- Jaramai Location in Uttar Pradesh, India
- Coordinates: 27°13′18″N 78°57′42″E﻿ / ﻿27.22161°N 78.96162°E
- Country: India
- State: Uttar Pradesh
- District: Mainpuri
- Tehsil: Mainpuri

Area
- • Total: 3.596 km^{2} (1.388 sq mi)

Population (2011)
- • Total: 2,593
- • Density: 721.1/km^{2} (1,868/sq mi)
- Time zone: UTC+5:30 (IST)

= Jaramai, Mainpuri =

Village in Uttar Pradesh, India

Jaramai, also written Jara Mai, is a village in Mainpuri block of Mainpuri district, Uttar Pradesh, India. As of 2011, it had a population of 2,593, in 442 households.

== Demographics ==
As of 2011, Jaramai had a population of 2,593, in 442 households. This population was 52.3% male (1,357) and 47.7% female (1,236).
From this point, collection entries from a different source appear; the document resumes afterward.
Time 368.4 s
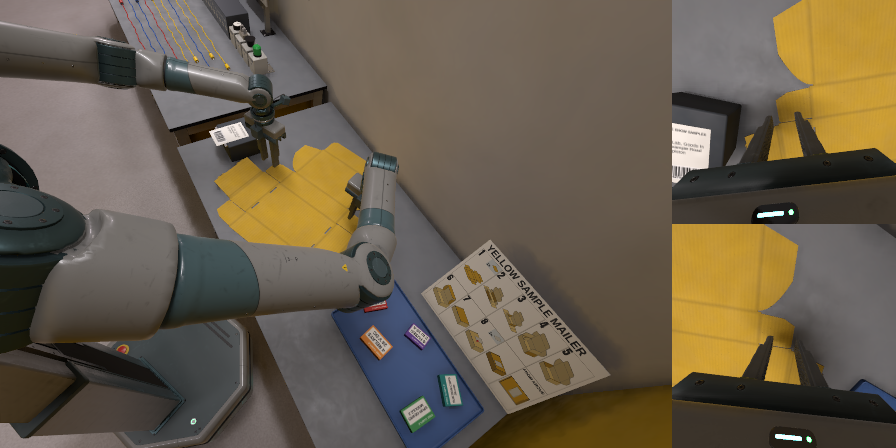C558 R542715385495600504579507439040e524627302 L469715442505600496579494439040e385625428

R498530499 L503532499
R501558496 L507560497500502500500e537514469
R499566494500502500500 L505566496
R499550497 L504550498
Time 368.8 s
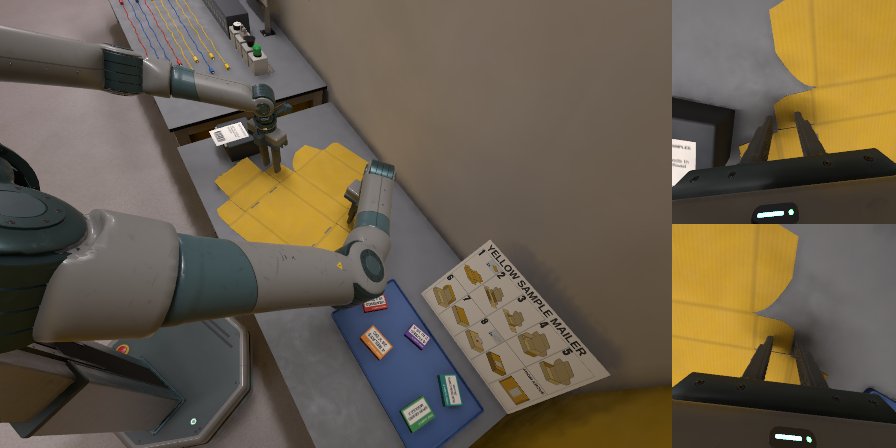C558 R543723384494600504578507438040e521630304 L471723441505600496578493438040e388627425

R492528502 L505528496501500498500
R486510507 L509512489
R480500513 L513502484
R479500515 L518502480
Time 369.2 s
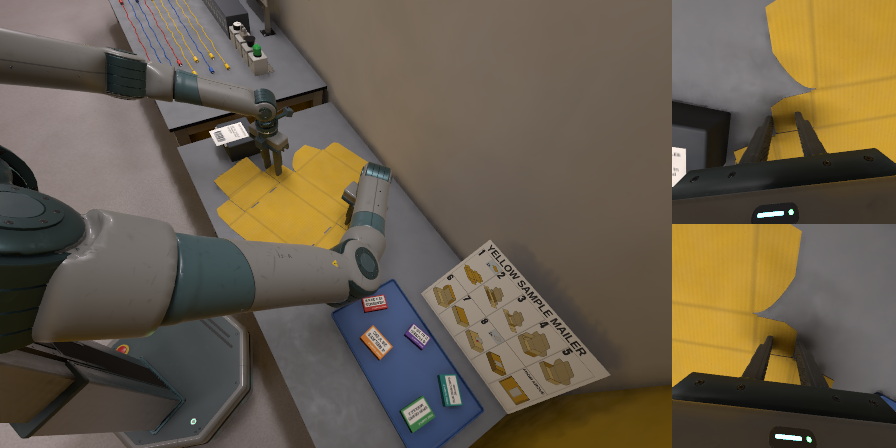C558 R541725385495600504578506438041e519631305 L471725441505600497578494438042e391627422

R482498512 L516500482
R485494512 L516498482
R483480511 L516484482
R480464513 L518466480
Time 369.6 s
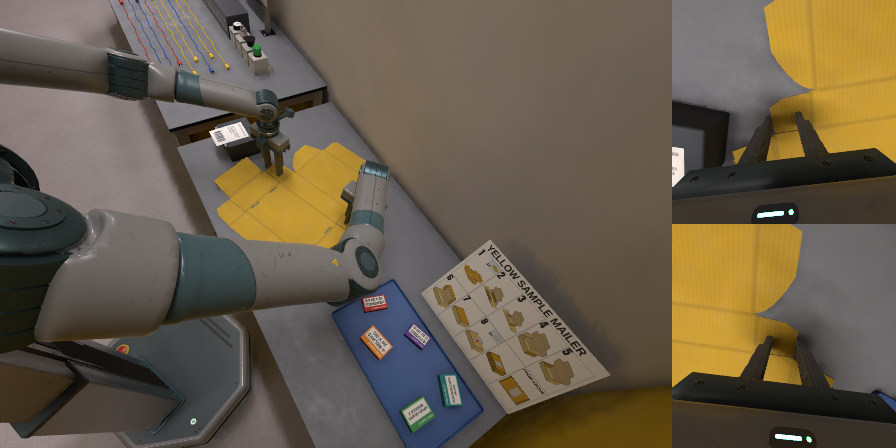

The 0-6 age group numbered 430 (225 male and 205 female), or 16.6% of the total population. 880 residents were members of Scheduled Castes, or 33.9% of the total.

The 1981 census recorded Jaramai as having a population of 1,127 people, in 183 households.

The 1961 census recorded Jaramai as comprising 4 hamlets, with a total population of 755 people (405 male and 350 female), in 133 households and 115 physical houses. The area of the village was given as 891 acres.

== Infrastructure ==
As of 2011, Jaramai had 2 primary schools; it did not have any healthcare facilities. Drinking water was provided by well, hand pump, and tube well/borehole; there were no public toilets. The village had a post office and public library, as well as at least some access to electricity for residential and agricultural purposes. Streets were made of both kachcha and pakka materials.